Ranko Simović

No. 11 – FMP
- Position: Small forward
- League: Basketball League of Serbia ABA League

Personal information
- Born: June 7, 1999 (age 26) Podgorica, Montenegro, FR Yugoslavia
- Nationality: Serbian
- Listed height: 2.03 m (6 ft 8 in)
- Listed weight: 90 kg (198 lb)

Career information
- NBA draft: 2021: undrafted
- Playing career: 2018–present

Career history
- 2018–2022: Crvena zvezda
- 2018–2019: → Vršac
- 2019: → FMP
- 2019–2020: → Sloboda Užice
- 2020–2022: → FMP
- 2022–present: FMP

Career highlights
- Serbian League Cup winner (2020);

= Ranko Simović =

Serbian basketball player

Ranko Simović (Ранко Симовић, born June 7, 1999) is a Serbian professional basketball player who currently plays for FMP of the ABA League as a loaned player of Crvena zvezda mts.

== Professional career ==
Simović grew up playing basketball for Mladost Čačak. In 2016, he was added to the Crvena zvezda U18 team.
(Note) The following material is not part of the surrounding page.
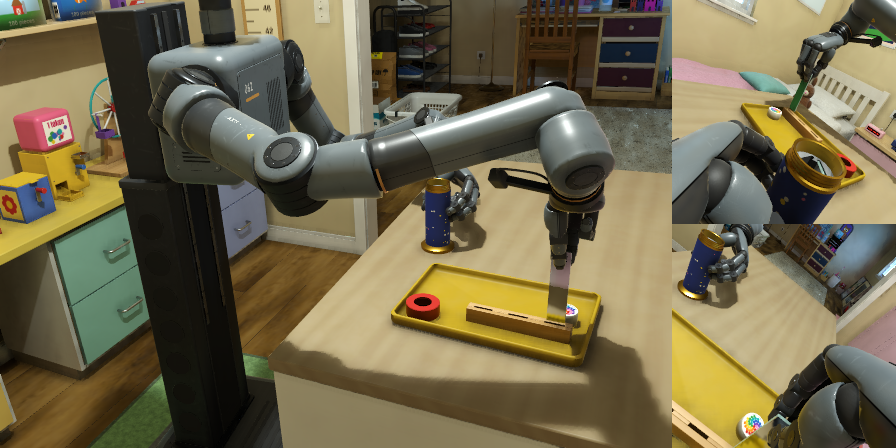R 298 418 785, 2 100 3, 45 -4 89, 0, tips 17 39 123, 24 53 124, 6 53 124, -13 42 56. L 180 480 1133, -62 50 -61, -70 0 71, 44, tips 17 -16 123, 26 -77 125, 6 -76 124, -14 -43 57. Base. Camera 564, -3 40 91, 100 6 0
On June 19, 2017, Simović signed a four-year contract with Crvena zvezda. Prior to the 2018–19 season he was loaned out to Vršac. Through 21 games in the 2018–19 ABA 2 season, he averaged 5.5 points, 3.6 rebounds, and 0.9 assists per game. In April 2019, he joined FMP for the rest of the 2018–19 season. In December, he was loaned to Sloboda Užice for the rest of the 2019–20 season.

In May 2022, Simović signed a two-year contract with FMP.

== National team career==
Simović was a member of the Serbia under-18 team that finished 10th at the 2016 FIBA Europe Under-18 Championship in Samsun, Turkey. Over seven tournament games, he averaged 3.8 points, 4.2 rebounds, and 0.6 assists per game. Simović was a member of the Serbian under-20 team that finished 15th at the 2019 FIBA U20 European Championship in Tel Aviv, Israel. Over seven tournament games, he averaged 9.9 points, 7.1 rebounds, and 1.7 assists per game.